Just to name the most obvious attributes that differentiate them, Mengelberg has enormous flexibility in tempo from moment to moment, with huge ritards that often aren't marked in the score, while Szell tends to follow the score with much less variation. There is also a lot more portamento in the string playing for Mengelberg. Both have orchestras that play their hearts out, as do their conductors in their own ways.
post #3053 of 3714
Thread Starter 
Quote:
Originally Posted by eyeresist View Post
As far as I knew this was only on Naxos and Dutton Labs, but Tony Duggan mentions an (older) release from EMI and says it's easier on the ear than the Dutton. So when I upgrade my Naxos copy I guess I know which way to go.
It's a great performance, isn't it? The playing's not perfect but it's so committed.
I have the EMI ART remaster version which is best sound I have heard:



Selling for $7.50 used at Amazon.......
post #3054 of 3714
This is the one I got. This same label did transfers of Rachmaninov playing Rachmaninov (Piano Concertos), and while some detail is lost, I found the results to be overall more pleasing. I've not heard the EMI transfers of the Mahler, so can't comment there:

post #3055 of 3714
Tyson, what is the year of the performance on that cd and which orchestra is he conducting?
post #3056 of 3714
bunny,
It's the 1938 performance. Details can be found here:

http://www.cduniverse.com/productinfo.asp?PID=1861840
post #3057 of 3714


Reiner Das Lied von der Erde is coming out in a few weeks, anyone familiar with this performance at all?
post #3058 of 3714
The Reiner DLVDE is one of the true classics. Great performance by the orchestra, great singing (Forrester and Lewis are a perfect pair!), and not to mention superb interpretation by Reiner: he plays it as written with no fussy mannerisms. The ending is truly unforgettable. Maybe it's because it was the first version I ever owned on LP, but it's still my favorite. Sound: this is my concern. On LP, the distortions and overloads were attributable to the lousy RCA pressings. Then I bought the CD version from 1989 and the distortion was still there in all it's glory. Very unfortunate. Keep your fingers crossed.

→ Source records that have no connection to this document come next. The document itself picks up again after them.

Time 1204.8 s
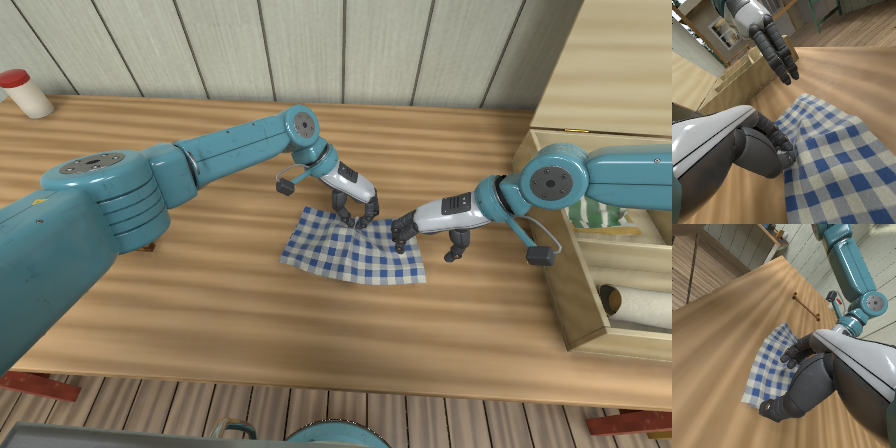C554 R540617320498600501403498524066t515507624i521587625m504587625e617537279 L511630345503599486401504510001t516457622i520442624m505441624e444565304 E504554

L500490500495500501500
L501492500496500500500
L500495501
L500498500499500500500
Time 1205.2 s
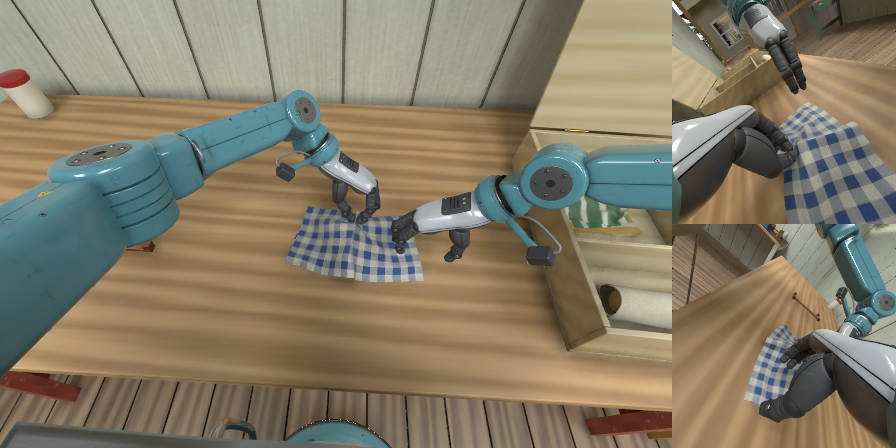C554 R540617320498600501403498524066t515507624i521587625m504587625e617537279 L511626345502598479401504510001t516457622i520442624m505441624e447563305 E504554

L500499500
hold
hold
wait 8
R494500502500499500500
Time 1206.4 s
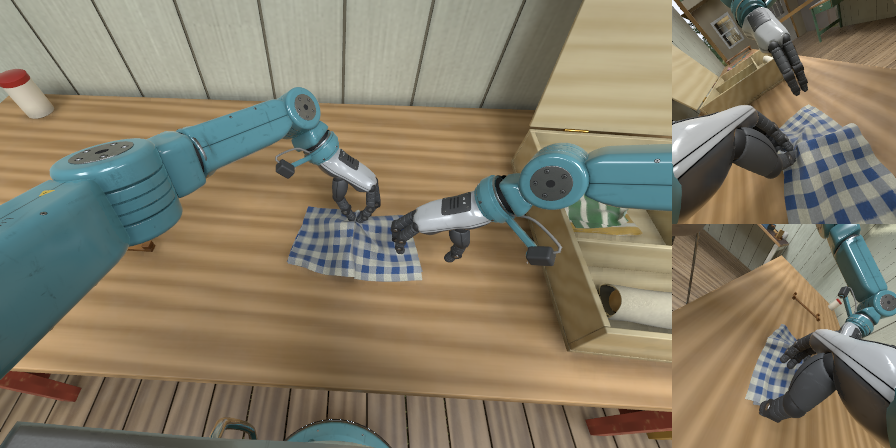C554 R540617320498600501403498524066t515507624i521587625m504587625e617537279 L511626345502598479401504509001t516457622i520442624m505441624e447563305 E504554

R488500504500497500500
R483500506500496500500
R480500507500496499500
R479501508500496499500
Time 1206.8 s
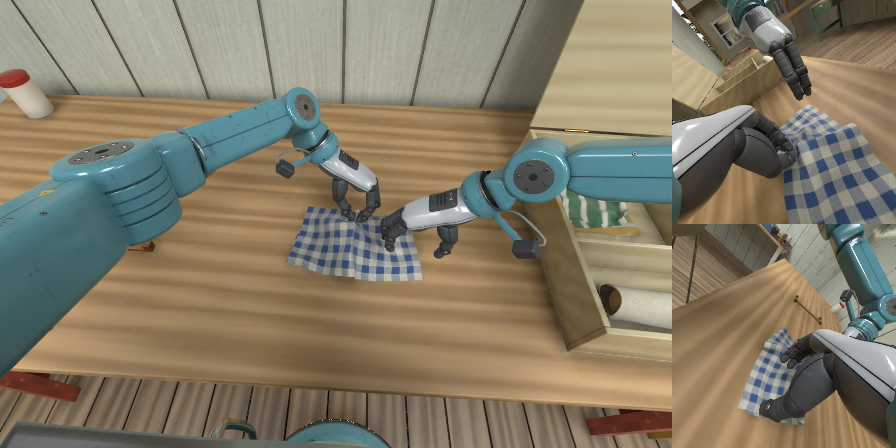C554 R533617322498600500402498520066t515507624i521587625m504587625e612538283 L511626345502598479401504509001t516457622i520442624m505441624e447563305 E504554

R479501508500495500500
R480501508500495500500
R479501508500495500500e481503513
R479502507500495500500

I've been out lately, and didn't get to chime in about portamento. It was a style of string playing used widely up until the 1940s or so. It took more modern conductors (Weingartner, Toscanini, Karajan) to banish it once and for all. There are some extremely old recordings of Brahms symphonies where the portamento is abundant, and to contemporary ears, unacceptable. It sound syrupy and coy. There are some places in Mahler where he specifically writes it in: such as the Urlich from the second symphony in a solo violin part. When it's used correctly, it's heartwrenching. In his usual scrupulous attention to detail, Lorin Maazel's Vienna Phil gets it exactly right in that recording.

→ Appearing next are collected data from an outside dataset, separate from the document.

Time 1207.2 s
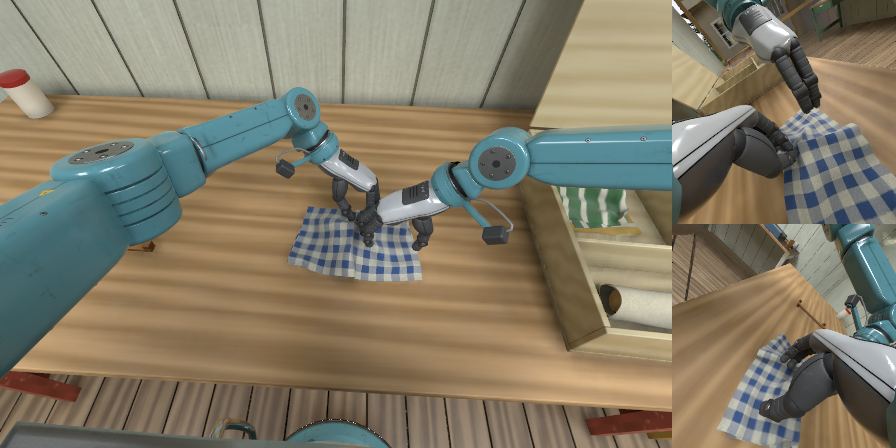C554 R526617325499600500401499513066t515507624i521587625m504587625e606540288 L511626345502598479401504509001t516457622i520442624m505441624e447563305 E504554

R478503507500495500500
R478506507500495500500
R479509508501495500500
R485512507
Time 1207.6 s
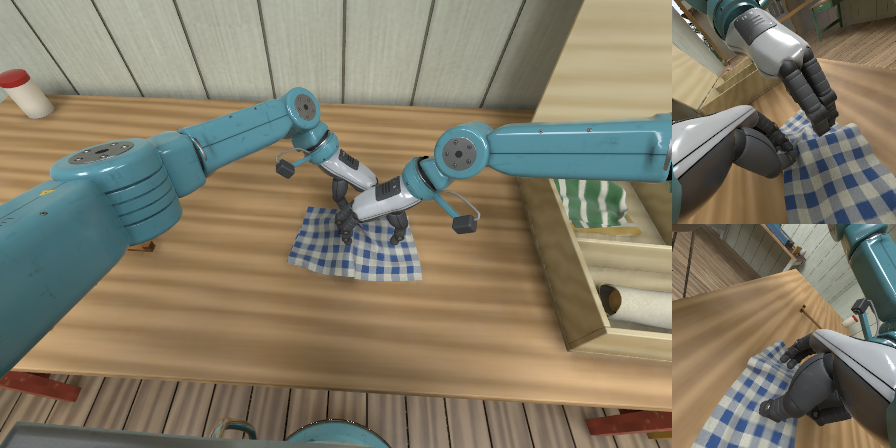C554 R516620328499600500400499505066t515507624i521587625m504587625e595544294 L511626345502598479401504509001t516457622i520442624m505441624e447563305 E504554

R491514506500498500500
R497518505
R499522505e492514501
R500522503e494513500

Last March I was in Philadelphia to hear the orchestra play Schmidt's 4th -- very Viennese and romantic. The conductor (Yakov Kreizberg) played it as written, much to his credit. The VPO no longer plays portamento as expected. But there was one passage in the second section, where totally unexpected he had the violins use it in a melodic section. The effect was startling, extremely moving and beautifully moving. When I went the next evening to hear the concert again, I awaited that passage with great anticipation -- same effect. Used judiciously and tastefully, portamento can enhance music quite a bit. John Mauceri (in a video on Hollywood music) talks about it and reveals how to use it and why the practice stopped.
post #3059 of 3714
I may just take a chance on it then, for the price it's not a HUGE gamble.
post #3060 of 3714
I should have added that Reiner's Mahler 4th is also a top recommendation. Reiner was quite fascinated by the Mahler 7th, and did it in Pittsburgh and Chicago. Too bad that at least an air check has never surfaced.